Неделю назад, по приходе с моря, корабельный почтальон принес Иноземцеву письмо. А лучше бы не приносил. Сплошное расстройство, а не письмо. «Юра, я очень перед тобой виновата…» Да глупости (хотелось ему крикнуть Людмиле через темные пространства войны)! Ни в чем ты не виновата. Так уж распорядилась судьба, чтоб в Саратове оказался в госпитале твой одноклассник. Этим одноклассникам вечно не сидится дома. Давно известно. «Не могла тебе все это время писать…» Ну, само собой. Я ведь уже и не ждал письма. Понимал, что все кончено. И если на то пошло, виноват перед тобой я, а не ты передо мной…
Глупости! Никто ни в чем не виноват.
И уж совсем не следовало писать: «Время показало мне, что опрометчивые поступки не приносят счастья. Я жестоко ошиблась…» Ты ошиблась… Что ж, от ошибок никто не застрахован. Какая свежая, какая утешительная мысль… «Юра, если можешь, прости…» Да о чем речь, Люсенька, конечно, конечно… Но почему-то рука не шла написать «прощаю». Что-то здесь не так по части благородства: написать «прощаю» и погрузиться в Лизины объятия…
Надо написать ответное письмо — а рука не идет.
А тут еще и другая неопределенность. Весной он отказался от назначения на должность дивизионного механика, ему хотелось отплавать новую кампанию. Он привык к «Гюйсу», мог предвидеть каждый чих машины, каждый ее каприз, а главное — привык к людям, населявшим корабль, они стали его семьей. Теперь, когда кампания кончилась и предстоял зимний ремонт, он обнаружил, что служба на «Гюйсе» стала в тягость.
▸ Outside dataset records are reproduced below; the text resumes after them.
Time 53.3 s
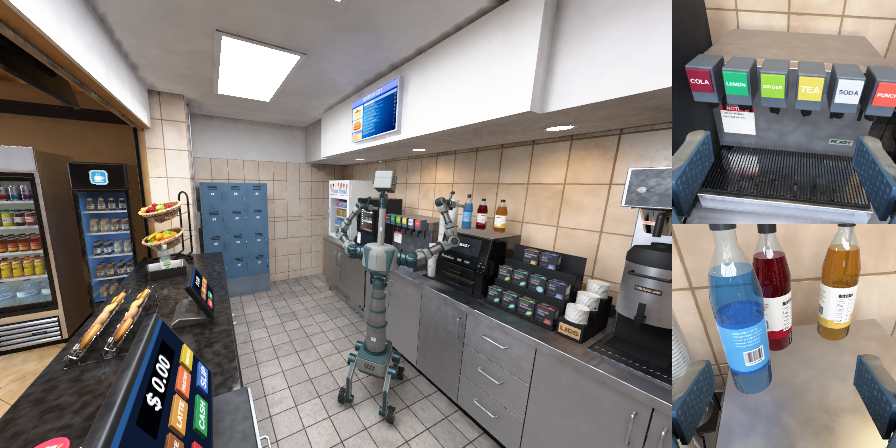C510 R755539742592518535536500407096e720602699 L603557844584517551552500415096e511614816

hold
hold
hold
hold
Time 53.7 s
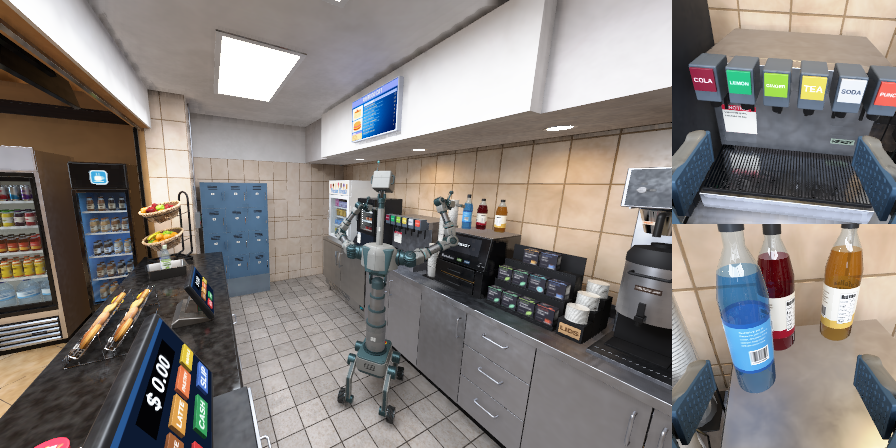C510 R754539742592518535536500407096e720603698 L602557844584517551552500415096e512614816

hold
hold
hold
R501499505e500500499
С неприятным удивлением он открывал в себе то, что так не нравилось в других: раздражительность, крикливость. Уже не в первый раз, накричав на подчиненного, он спохватывался и давал себе зарок, что больше никогда… А потом опять вдруг срывался, чаще всего по ничтожному поводу…
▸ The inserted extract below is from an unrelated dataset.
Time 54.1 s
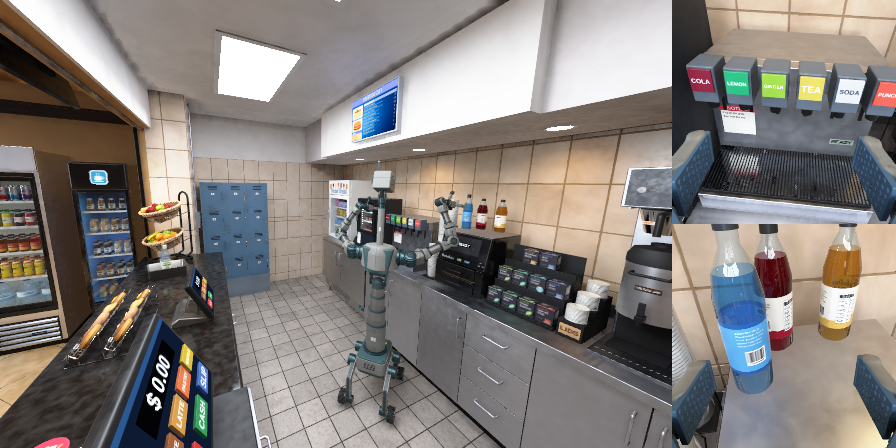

Хотелось чего-то нового. Перемены хотелось. Вон Слюсарь молодец — решительно настоял на своем, ушел на торпедные катера. Катерники здорово действовали в эту кампанию. Слюсарь несколько раз ходил в атаки, потопил тральщик и какую-то крупную посудину, минный заградитель, что ли. На днях Слюсарь заявился на «Гюйс», веселый, в сапожищах, с выпущенным на воротничок кителя отворотом серого свитера, с новым орденом Отечественной войны I степени на груди. Пришел орден показать, ясно. Вот, мол, на вашем «Гюйсе» меня зажимали, а на БТК ценят как надо. Сыпал шуточками. Его катер, порешеченный в сентябрьских атаках, стоял на Морзаводе. Со смехом рассказал Слюсарь, как пришла к нему на катер бригада ремонтников — трое морзаводских. Бригадир все улыбался кривой улыбкой, потом свернул самокрутку, попросил огоньку. Он, Слюсарь, чиркнул зажигалкой — и тут из бригадирского рта при выдохе выбросилось пламя, честное слово, синий адский огонь!